28
Oktober

Konstelasi perbintangan Hatysa yang asli terbuat dari pahatan batu ruangan itu sendiri sehingga tidak bisa dipindahkan. Itu adalah peninggalan berharga semenjak kerajaan ini didirikan.”
            “Tunggu sebentar, mengapa raja repot-repot membuat replikanya? Bukankah lebih baik langsung ke ruangan itu jika ingin melihatnya,” potongku cepat-cepat.
            Pak Gaspar tersenyum. “Kau tahu kan raja kita bertubuh besar. Sedangkan jalan menuju ruangan rahasia cukup kecil dan tersembunyi. Dia akan selalu kesulitan melewatinya selama dia tidak menurunkan berat badan.” Aku tersenyum geli mendengarnya. “Dan…” lanjut Pak Gaspar berdiri lalu berjalan ke arah ukiran naga besar di ujung ruangan yang dibingkai persegi panjang secara vertikal, kemudian menekan kepalanya kuat-kuat hingga terdengar bunyi seperti batu yang berpindah. Kepala naga melesak masuk ke dalam. Tiba-tiba bunyi gemuruh terdengar dan ukiran naga tersebut bergeser ke kiri memperlihatkan lubang persegi panjang yang gelap di dinding.
            “Kau memang cukup cerdas menanyakan perihal alasan raja membuat replikanya. Tapi tidak cukup teliti. Bukankah tadi aku berkata Raja Saroush gemar membaca,” seringai jahil Pak Gaspar terlukis di wajahnya. Aku tahu dia menguji penalaranku.
            “Ruangan itu di perpustakaan ini!” pekikku. “Kapan Pak Gaspar menemukannya?”
           “Sejak lama aku mencarinya. Aku penasaran dengan isi ruangan itu. Sampai ku dengar dari Pangeran Behrooz perihal hobinya yang sama dengan kakeknya, yaitu membaca.
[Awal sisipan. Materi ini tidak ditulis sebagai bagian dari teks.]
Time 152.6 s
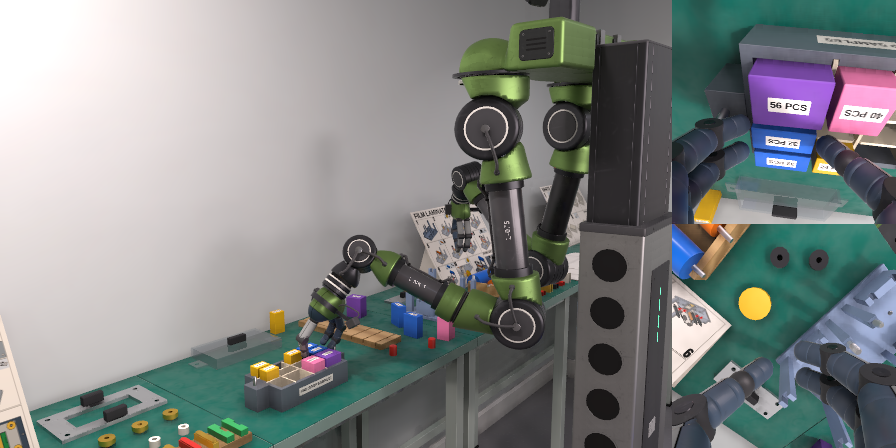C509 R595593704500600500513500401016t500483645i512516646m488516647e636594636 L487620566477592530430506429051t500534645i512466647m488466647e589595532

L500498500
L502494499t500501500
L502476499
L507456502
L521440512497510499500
Aku terpikir bahwa mungkin ruangan itu ada di sini. Dan ukiran naga ini adalah replika dari naga favorit Raja Saroush, naga Hydor Gunung Ceginus di utara yang buas. Aku menemukannya beberapa bulan yang lalu,” jawab Pak Gaspar.
            “Emm… aku tidak mengetahui banyak tentang naga itu, aku belum sampai membaca pada bagian tersebut,” timpalku. “Tapi jika baru saja ditemukan, mengapa aku tidak mengetahuinya? Apa aku tidak cukup terpercaya?”
            “Jangan berpikir seperti itu. Aku ingin memberi tahukannya saat ulang tahunmu ke-17 nanti. Tapi dipercepat tidak apalah,” Pak Gaspar masih tersenyum. Aku membalas tersenyum, mencoba menunjukkan rasa menghargai. “Maaf sudah sempat berburuk sangka,” lanjutku lagi.
               Pak Gaspar tertawa dan mengelus kepalaku. Rasanya seperti dielus seorang ayah.
            “Oke… kita bersiap melihat rahasianya?” tanya Pak Gaspar menunjuk ke lubang tadi. Aku mengangguk dengan semangat.
            Ia lalu mengambil obor dari laci lemari perkakas di arah yang berlawanan dengan lubang tersebut dan menyalakannya.